It is so easy for you to sit there in your house, near or far, and judge me and my circumstances.
You don’t call.
You don’t text.
You don’t write.
You know nothing about me, my family or what is happening in our lives. Yet, you think you can judge me and you think you know what’s best for me.
Why is that?
How can you possibly know what is best for me when you don’t speak with me? You barely make an effort to communicate, to ask me how I am doing, yet you think you know what I need.

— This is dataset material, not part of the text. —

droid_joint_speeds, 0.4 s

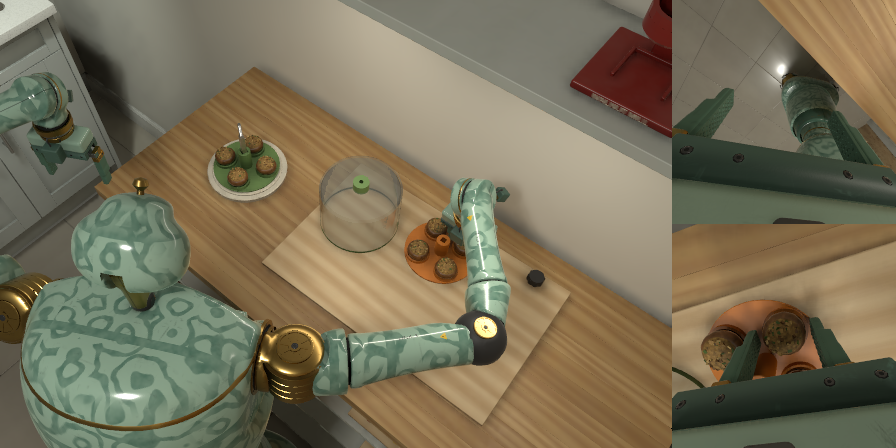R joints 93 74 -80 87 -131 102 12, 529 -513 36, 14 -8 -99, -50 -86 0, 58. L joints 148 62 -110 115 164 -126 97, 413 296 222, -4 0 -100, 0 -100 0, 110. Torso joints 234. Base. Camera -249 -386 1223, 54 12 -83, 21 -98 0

On top of this, you advise others they are enabling me.
That makes no sense.
Furthermore, you have given others ultimatums. Advising them they cannot have a relationship with you AND me.
You can’t be serious. There must be some mistake because asking my family and friends to choose between you and me is asinine. On top of this, upon confrontation, you denied your actions.
Your pathetic attempt at deceit is embarrassing.
Telling people they are sitting on the fence and must choose a side.
You are building walls. Barriers. You are doing yourself and your family a disservice.
But, you are blind to it.
Sitting upon your high horse thinking you know of what you speak.
You couldn’t be further from the truth.
You are failing beyond measure.
You must be so jealous.
Forcing individuals to choose.
A weak hand instigates such nonsense.
The green eyed monster has a grip on you and your behaviour is embarrassing. I am embarrassed for you. I am ashamed of your behaviour. Such an epic failure. Very disappointing.
It has to be jealousy and insecurity.
There are people here who have relationships with my children. Who are close to me. Who I confide in. We support one another. It is not one sided. There is no enabling going on. It is called a reciprocal friendship. We are there for each other. They have active roles in my life that you don’t.
Oh…and you there, yes you. You are probably thinking this doesn’t apply to you. That it only applies to one person. That is not accurate. This may indeed apply to you. I have heard all of your judgement too. The comments whispered behind closed doors. Careful to ensure I don’t find out.
There are no secrets in this family.
The walls have ears.
I don’t take kindly to ultimatums. Hearing you are forcing others to turn their back on me. How childish. Such nonsense is usually restricted to the playground. You are an epic disappointment. I thought so highly of you. I thought we were friends. I thought I could trust you.
I was wrong.
Upon your return to reality, there will be no fanfare. No door for you to walk in. You have built this wall. You can figure out how to tear it down and rebuild the relationships you have squandered out of your jealousy, fear and insecurity.
© The Flip of the Switch, March 2016.